A motorcyclist was hit on Apalachee Parkway Saturday night, and last week another biker was killed in an accident on Thomasville Road.
Sean Starnes has been riding motorcycles for more than two years. He says the recent bike accidents concern him every time he gets on his bike, knowing he doesn't have the same protection as someone in a car.
Sean Starnes says, "Because nine times out of ten, 99 times out of 100, if we get in a wreck with you you're not going to feel it."
Bikers say they know it's their choice to ride, but agree the dangers of getting on a bike seem to be an increasing problem and can be avoided if motorists are more polite on the roadways.

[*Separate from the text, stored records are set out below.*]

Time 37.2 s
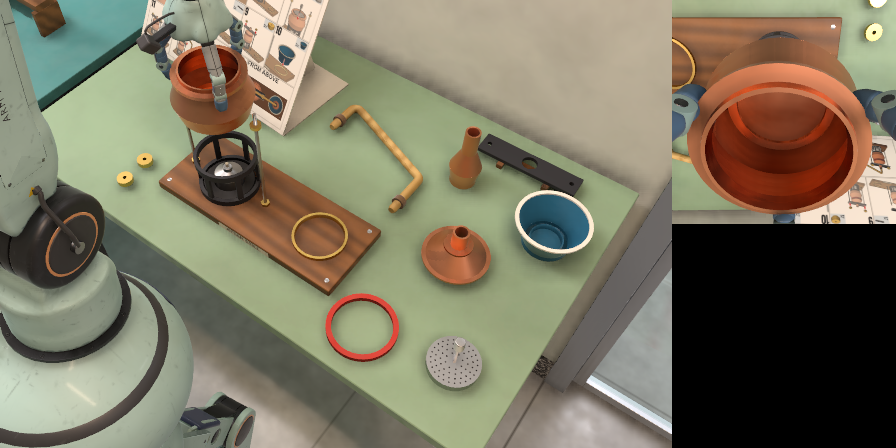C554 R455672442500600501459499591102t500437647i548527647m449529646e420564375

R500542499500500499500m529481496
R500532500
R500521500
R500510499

Aubrey Parrish rides motorcycles and says, "Be courteous. I mean, everybody deserves a chance to be on the road. Just take that extra second and look twice because a lot of times we're out there and people don't really realize it, so just take that extra second and look again."

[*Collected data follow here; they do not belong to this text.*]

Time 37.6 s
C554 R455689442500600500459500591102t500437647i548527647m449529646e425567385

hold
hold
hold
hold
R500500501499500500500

It’s a second they say can save lives, especially in areas that can be problematic for drivers.
Gary Hughes, a motorist, said, "There's a lot of blind spots for bikers. You can't always see when you're getting ready to pull out on the road and like when you're out there, they're right there."
Parrish added, "Cars don't really pay attention to us a lot of the time. You know, they think they see us but then they don't go with their gut feeling and sometimes pull out."
Cyclists say it's a matter of education; riders to know the capabilities of their bikes, and for motorists to know the rules of the road.